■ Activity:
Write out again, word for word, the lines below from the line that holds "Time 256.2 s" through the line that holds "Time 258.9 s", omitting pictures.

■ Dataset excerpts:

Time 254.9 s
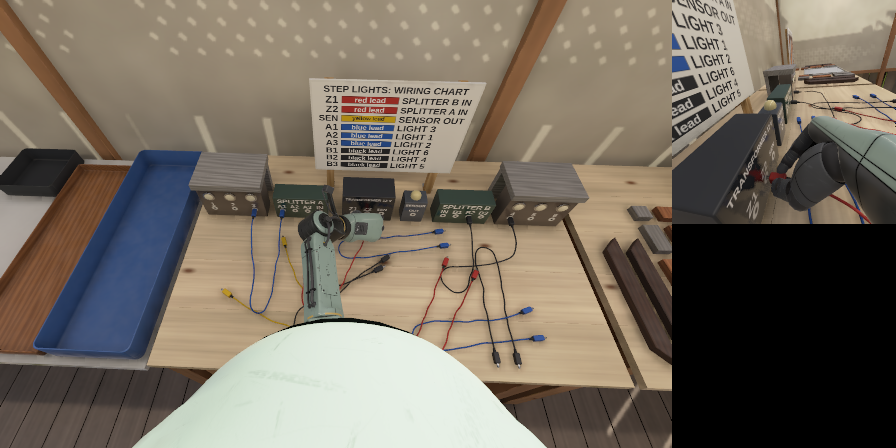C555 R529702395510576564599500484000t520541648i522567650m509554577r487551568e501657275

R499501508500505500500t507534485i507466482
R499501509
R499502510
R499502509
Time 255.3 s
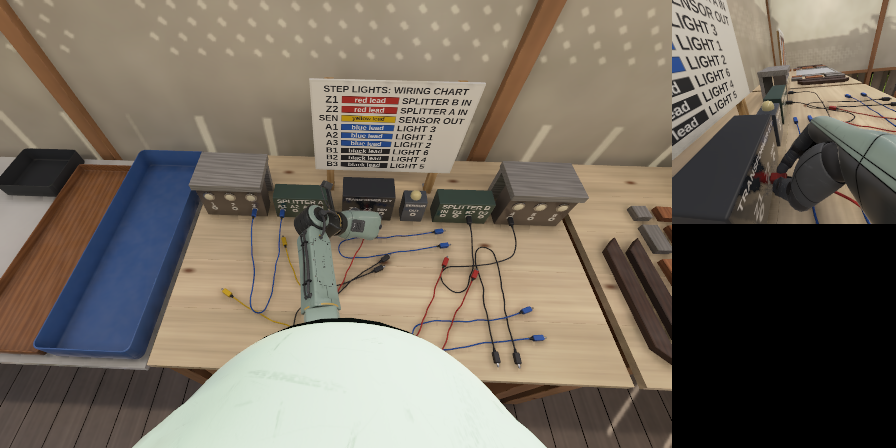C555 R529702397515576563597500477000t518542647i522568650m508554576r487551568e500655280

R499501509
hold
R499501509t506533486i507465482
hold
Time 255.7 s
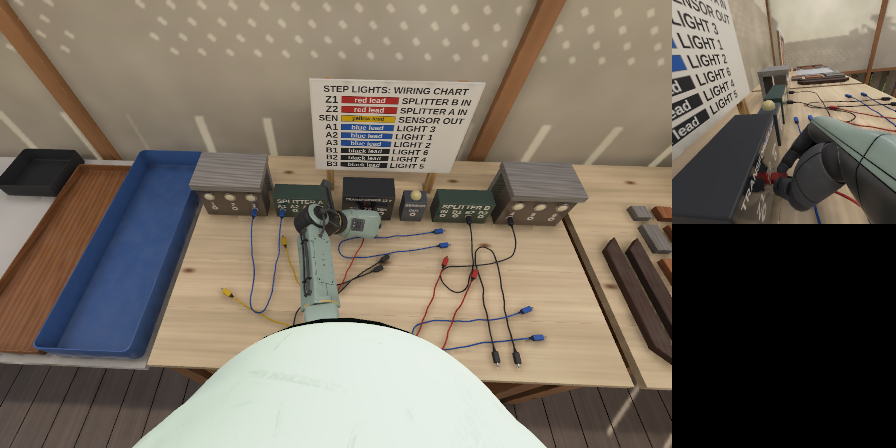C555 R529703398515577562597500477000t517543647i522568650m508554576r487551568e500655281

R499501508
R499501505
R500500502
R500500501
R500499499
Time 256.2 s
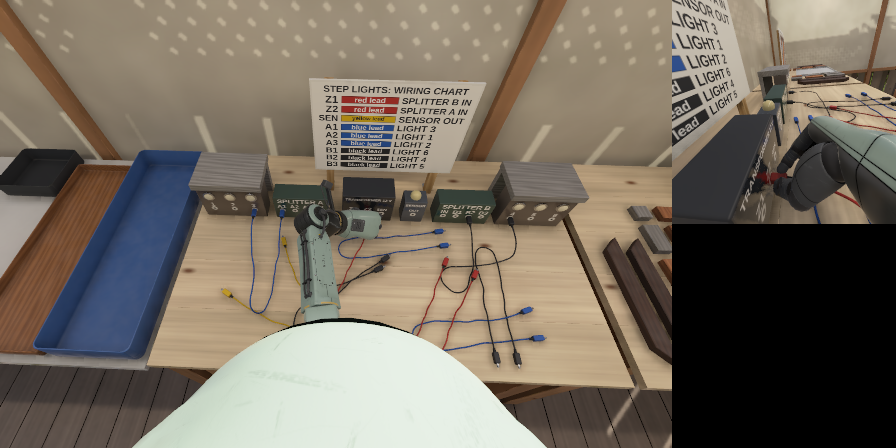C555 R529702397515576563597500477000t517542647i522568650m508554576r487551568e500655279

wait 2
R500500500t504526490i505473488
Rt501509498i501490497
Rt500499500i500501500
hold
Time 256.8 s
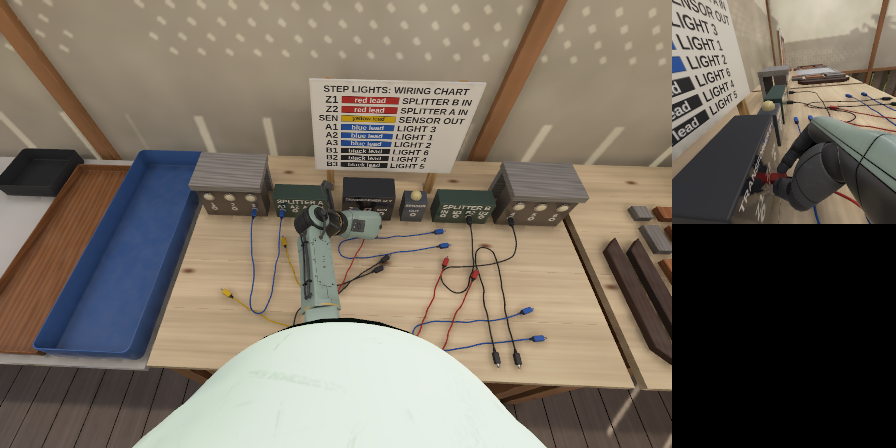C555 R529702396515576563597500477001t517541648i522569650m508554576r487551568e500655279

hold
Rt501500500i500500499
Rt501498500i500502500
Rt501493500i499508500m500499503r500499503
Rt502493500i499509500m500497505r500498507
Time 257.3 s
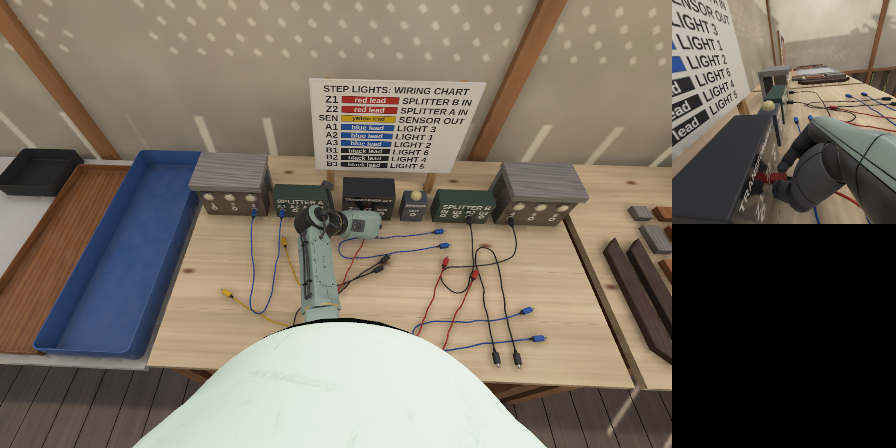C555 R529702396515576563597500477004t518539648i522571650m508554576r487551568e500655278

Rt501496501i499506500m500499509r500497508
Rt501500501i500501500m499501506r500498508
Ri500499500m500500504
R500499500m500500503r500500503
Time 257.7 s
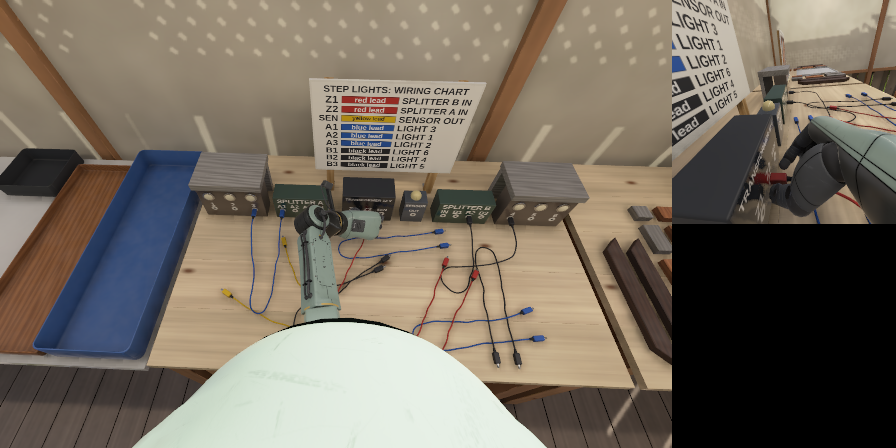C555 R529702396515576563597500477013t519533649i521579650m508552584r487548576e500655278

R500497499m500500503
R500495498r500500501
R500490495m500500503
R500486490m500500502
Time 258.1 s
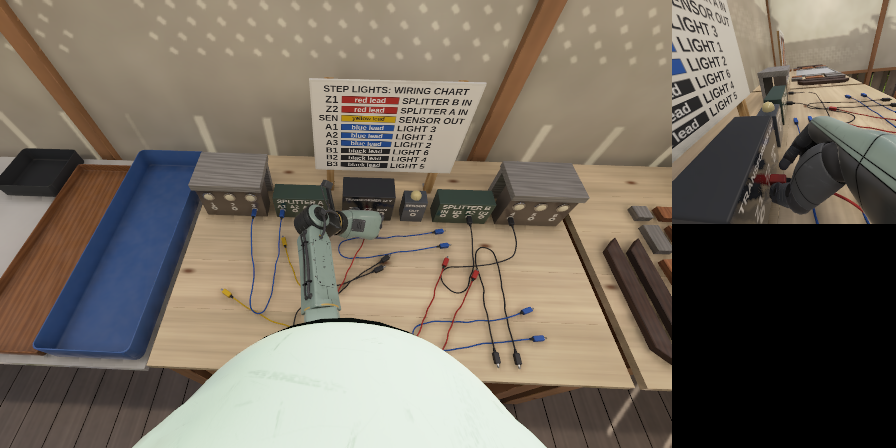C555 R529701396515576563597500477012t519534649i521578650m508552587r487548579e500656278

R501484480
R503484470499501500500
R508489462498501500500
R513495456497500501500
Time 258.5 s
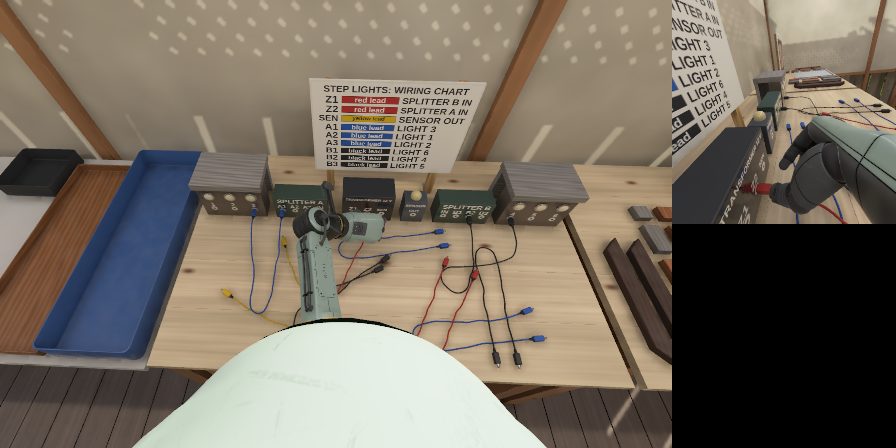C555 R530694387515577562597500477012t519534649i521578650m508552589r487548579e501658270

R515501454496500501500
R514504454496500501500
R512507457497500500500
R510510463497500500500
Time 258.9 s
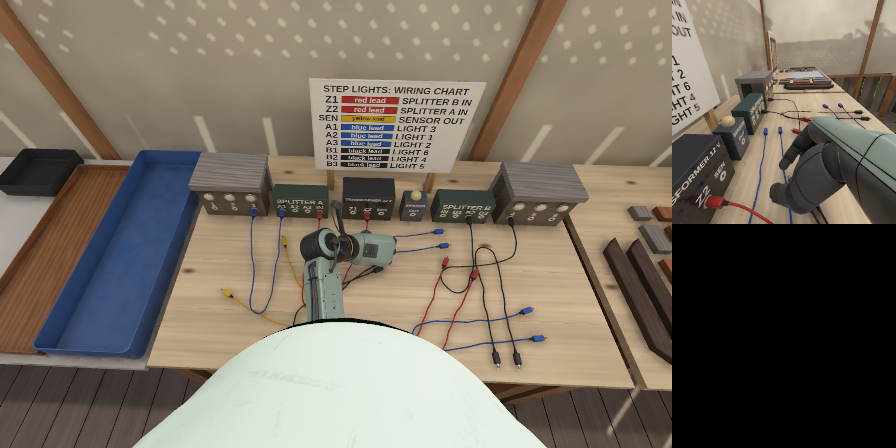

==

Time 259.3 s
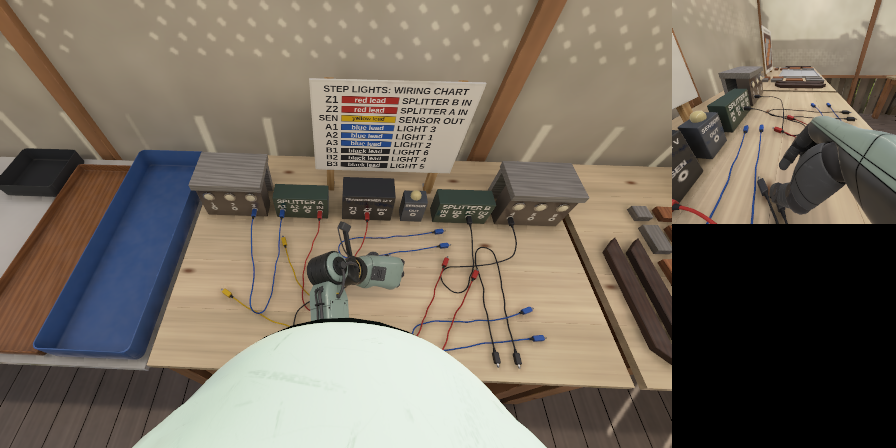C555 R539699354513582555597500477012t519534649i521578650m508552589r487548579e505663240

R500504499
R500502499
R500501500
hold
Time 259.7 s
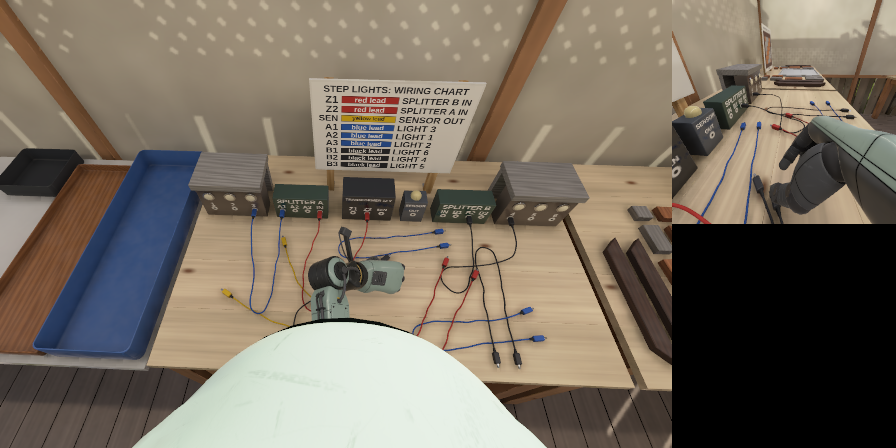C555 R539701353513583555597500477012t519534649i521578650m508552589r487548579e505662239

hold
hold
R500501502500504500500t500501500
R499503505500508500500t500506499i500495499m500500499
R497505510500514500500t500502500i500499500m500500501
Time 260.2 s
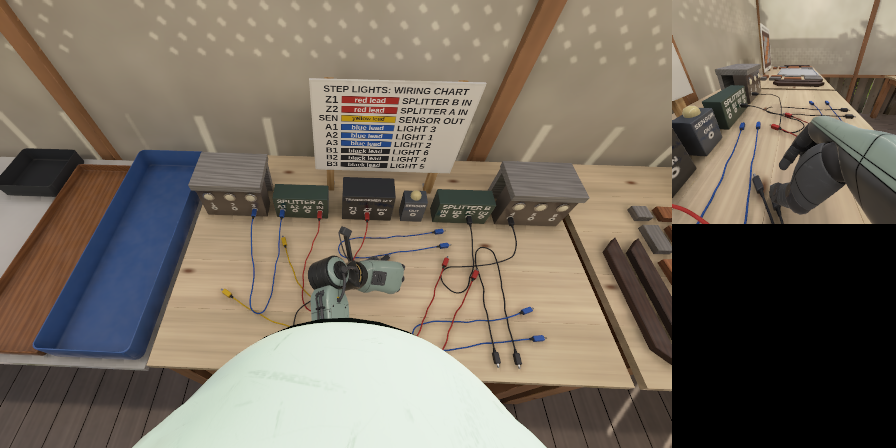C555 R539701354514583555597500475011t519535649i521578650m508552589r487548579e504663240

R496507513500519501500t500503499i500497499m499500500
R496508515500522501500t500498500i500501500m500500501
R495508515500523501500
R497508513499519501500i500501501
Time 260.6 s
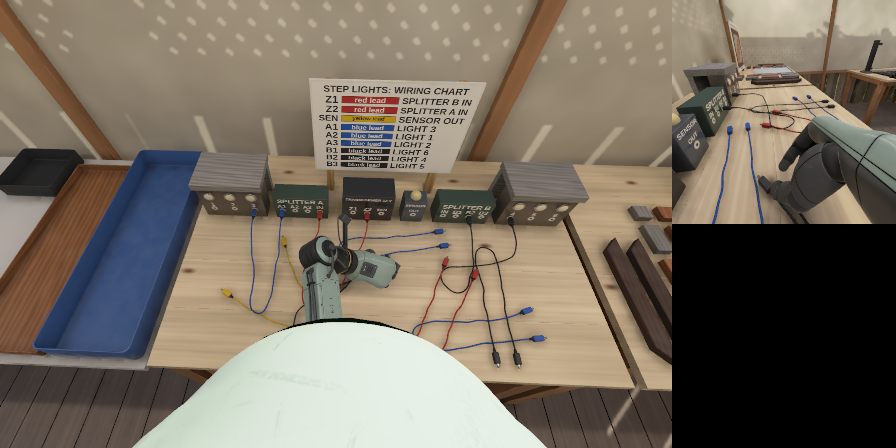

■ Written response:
Time 256.2 s
C555 R529702397515576563597500477000t517542647i522568650m508554576r487551568e500655279

wait 2
R500500500t504526490i505473488
Rt501509498i501490497
Rt500499500i500501500
hold
Time 256.8 s
C555 R529702396515576563597500477001t517541648i522569650m508554576r487551568e500655279

hold
Rt501500500i500500499
Rt501498500i500502500
Rt501493500i499508500m500499503r500499503
Rt502493500i499509500m500497505r500498507
Time 257.3 s
C555 R529702396515576563597500477004t518539648i522571650m508554576r487551568e500655278

Rt501496501i499506500m500499509r500497508
Rt501500501i500501500m499501506r500498508
Ri500499500m500500504
R500499500m500500503r500500503
Time 257.7 s
C555 R529702396515576563597500477013t519533649i521579650m508552584r487548576e500655278

R500497499m500500503
R500495498r500500501
R500490495m500500503
R500486490m500500502
Time 258.1 s
C555 R529701396515576563597500477012t519534649i521578650m508552587r487548579e500656278

R501484480
R503484470499501500500
R508489462498501500500
R513495456497500501500
Time 258.5 s
C555 R530694387515577562597500477012t519534649i521578650m508552589r487548579e501658270

R515501454496500501500
R514504454496500501500
R512507457497500500500
R510510463497500500500
Time 258.9 s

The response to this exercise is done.